KPU Dinilai Melawan UU Pemerintah Aceh

Kantor Pusat Komisi Pemilihan Umum di Jakarta.
Sumber :
  • VIVA.co.id/ Mohammad Nadlir

VIVA – Yayasan Advokasi Rakyat Aceh menilai Komisi Pemilihan Umum telah mengabaikan dan melawan UU Nomor 11 Tahun 2006 tentang Pemerintah Aceh, terkait rekruitmen penyelenggara pemilihan kepala daerah di Aceh.

Sebab, KPU telah mengeluarkan Surat Nomor 14/PP.06-SD/05/SJ/I/2018 dengan Perihal Pelaksanaan Seleksi Calon Anggota KPU Provinsi/KIP Aceh dan KPU/KIP Kabupaten/Kota.

Di sisi lain, Komisi I DPR Aceh juga sudah mengeluarkan pengumuman pendaftaran penerimaan calon Panitia Seleksi Anggota KIP Aceh.

Artinya, sistem perekrutan anggota KIP Aceh periode 2018-2023 hendak terjadi dualisme. Kedua lembaga (KPU dan DPR Aceh) berdalih sama-sama mempunyai pedoman.

“Tindakan KPU ini jelas telah melawan UU Nomor 11 Tahun 2006 tentang Pemerintahan Aceh (UUPA), sebagaimana di sebut dalam Pasal 56 UUPA,” ungkap Ketua Yayasan Advokasi Rakyat Aceh, Safaruddin, di Banda Aceh, Aceh, Rabu, 10 Januari 2018.

Ia menjelaskan, dalam UUPA anggota Komisi Independen Pemilihan Aceh diusulkan oleh DPR Aceh dan ditetapkan oleh KPU dan diresmikan oleh gubernur.
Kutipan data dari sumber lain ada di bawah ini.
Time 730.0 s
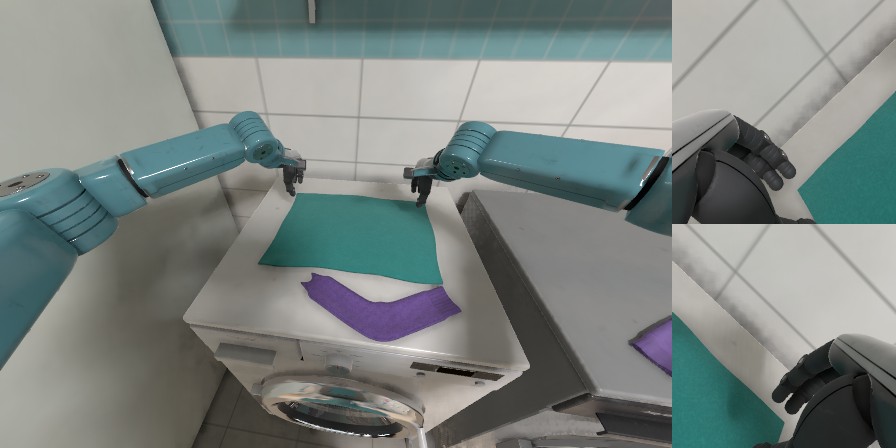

Anggota KIP kabupaten/kota diusulkan oleh DPRK ditetapkan oleh KPU dan diresmikan oleh bupati/wali kota. Dalam melaksanakan ketentuan, sebagaimana dimaksud pada ayat (4) dan ayat (5), DPRA/DPRK membentuk tim independen yang bersifat ad hoc untuk melakukan penjaringan dan penyaringan calon anggota KIP.

Jika merujuk pada pasal 571 UU No 7 Tahun 2017 tentang Pemilihan Umum di sebutkan “Pasal 57 dan Pasal 60 ayat (1), ayat (2) serta ayat (4) Undang-Undang Nomor 11 Tahun 2006 tentang Pemerintahan Aceh, sedangkan kedua pasal tersebut hanya mengatur tentang jumlah anggota KIP (pasal 57) dan tentang Penitia Pengawas Pemilihan Aceh (pasal 60 ayat (1) dan (2), bukan tentang pemilihan KIP di Aceh.

Menurutnya, karena itu kewenangan memilih KIP Aceh dan KIP Kabupaten/Kota tetap menjadi kewenangan DPR Aceh dan DPR Kabupaten/Kota bukan menjadi kewenangan KIP.

“KPU perlu memperhatikan bahwa UUPA bersifat khusus dan mengatur Aceh secara khusus, kecuali hal-hal yang tidak di atur dalam UUPA dapat diatur dengan peraturan perundangan lainnya, tetapi sepanjang itu diatur secara tegas dalam UUPA maka kewenangan tersebut tidak boleh diganggu dengan aturan lainnya,” katanya.

Untuk itu, pihaknya meminta KPU untuk mencabut surat tersebut untuk KIP Aceh, dan meminta DPR Aceh dan Pemerintah Aceh untuk melakukan perlawanan terhadap KPU.

“Hanya dengan selembar surat yang ditandatangani oleh seorang Sekretaris Jenderal KPU dengan lancang telah menghilangkan satu pasal dalam UUPA yang secara hukum setara dengan UU Nomor 7 Tahun 2017,” kata Safaruddin.

Safaruddin menambahkan, Pasal 57 (1) UUPA Anggota KIP Aceh berjumlah tujuh orang dan anggota KIP kabupaten/kota berjumlah lima orang yang berasal dari unsur masyarakat. Kemudian Masa kerja anggota KIP adalah lima tahun terhitung sejak tanggal pelantikan.